I know I’m not the only one experiencing the ‘rabbit in headlights’ phase of the countdown to oblivion. I’m sure I’m not the only one for whom it’s enough to get oneself out of bed and cry into a bowl of Shredded Wheat (Nestle are rocking the modern slavery loopholes, btw, so all non-coeliacs, try to wean) before heading off on a highway of diesel fumes (all buy diesel they said) to the proverbial gerbil-wheel in order to keep the capitalist cogs turning.

But help me to not give up entirely, people, let’s look up from our recycling tubs and find a way to encourage our Governments to stop performing fellatio on their profiteering masters and to show some solidarity with the people on the ground — what a notion! Who knows, the politicians and the proletariat could even become friends with benefits; certainly our votes will go some way to woo.

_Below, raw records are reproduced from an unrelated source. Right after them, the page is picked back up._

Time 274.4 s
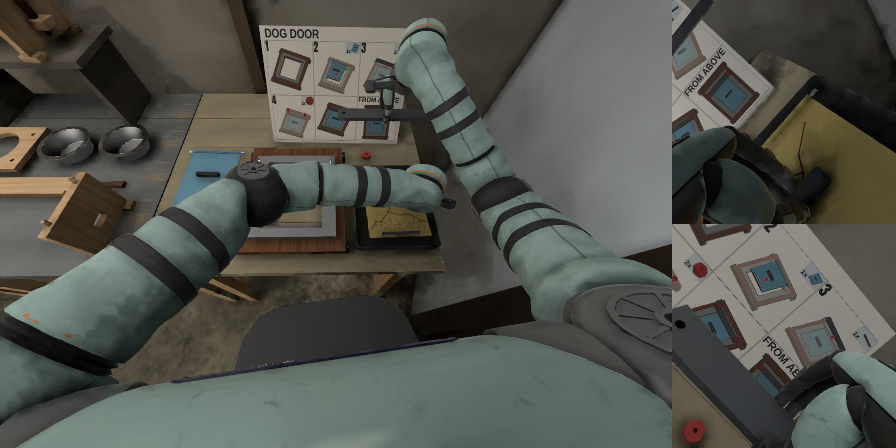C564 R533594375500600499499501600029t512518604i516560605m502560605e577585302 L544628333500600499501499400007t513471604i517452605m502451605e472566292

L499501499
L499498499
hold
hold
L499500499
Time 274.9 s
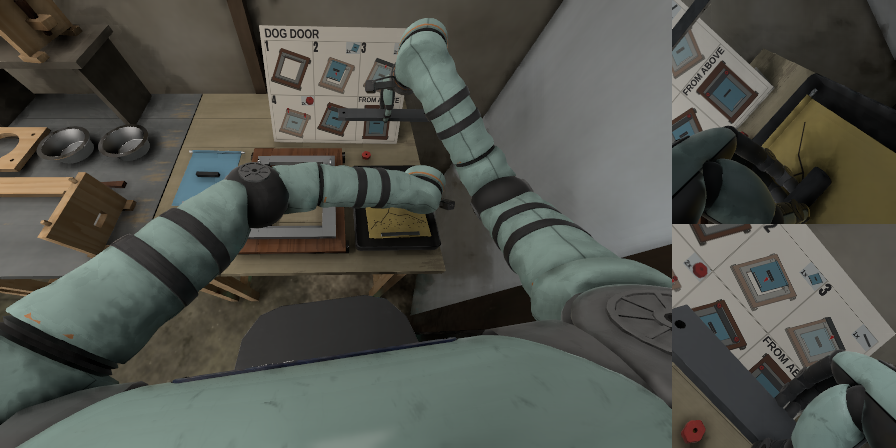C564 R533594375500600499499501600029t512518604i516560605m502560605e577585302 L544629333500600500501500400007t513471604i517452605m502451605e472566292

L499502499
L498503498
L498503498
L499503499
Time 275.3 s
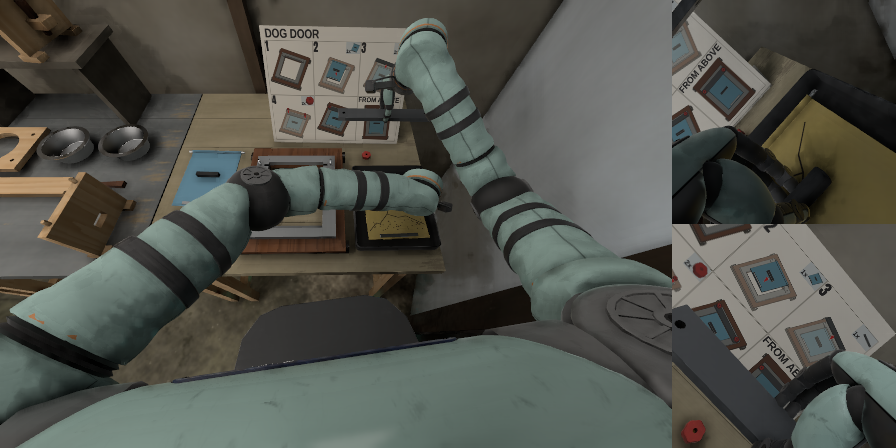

‘Mmm, but how can we reverse the seeming irreversibility of capitalism?’ we ask ourselves and other rabbits in headlights at dinner parties, ‘Surely it’s too far gone and we are all just ants…in pants — well, wearing them, not in the itching sense …’ etc. Cue the South Africa model. Things can change — we just need to reverse the inertia freeze, thaw out, and look to South Africa in the 80s to see just how the world can take a breath and change the very structures of power that kept Mandela in prison for twenty-seven years.

We imposed sanctions, we refused to buy their wine, their fruit, their diamonds, they were ousted from the Olympics, their cricket team was banished. We turned our backs on them and held the line until the sheer weight of global dissent, not to mention economic fist-tightening, sent Apartheid and all its grisly acolytes into the history books. The new regime gave birth to the Truth Commission, another model of humanity at its best, and, despite the challenges faced by the ‘Rainbow Nation’ the wine, for now, flows for many — admittedly not for all.

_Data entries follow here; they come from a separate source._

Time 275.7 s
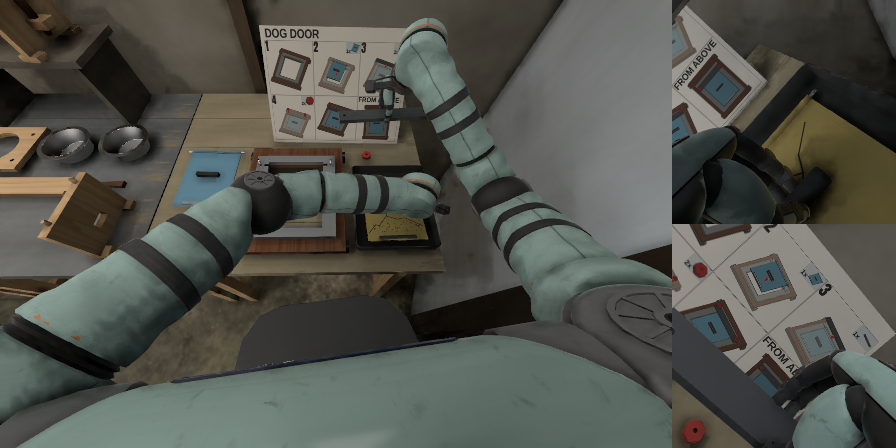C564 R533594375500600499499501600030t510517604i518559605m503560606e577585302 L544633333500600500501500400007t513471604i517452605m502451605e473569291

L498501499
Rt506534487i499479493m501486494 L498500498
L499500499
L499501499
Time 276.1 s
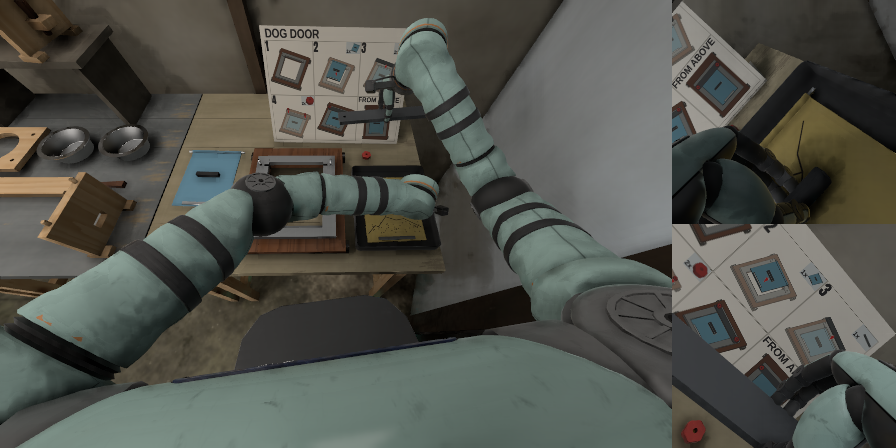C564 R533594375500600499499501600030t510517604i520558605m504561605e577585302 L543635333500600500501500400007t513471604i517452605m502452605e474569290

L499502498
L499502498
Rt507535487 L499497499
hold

Speaking of wine, the ultimate wine-swiller, Emperor Nero apparently went ostrich and played the fiddle while Rome burned in the great fire of AD 64 which is where the idiom, ‘fiddling while Rome burns’ originates from. (Forgive my carnal predilections but I thought it meant something entirely less musical.) Anyway, this is the point: until we hold our Governments and our corporates directly responsible for unf****ing the world, actively boycott polluters and stop getting decoyed by the seemingly active but ultimately pin-prick-passive act of trying to save the dolphins by flossing with celery string, Rome — and everywhere else — will burn.

*Grhetorical — rhetorical citing of Greta Thunberg’s cause and seeming to support measures to combat climate change. Fluff but no function.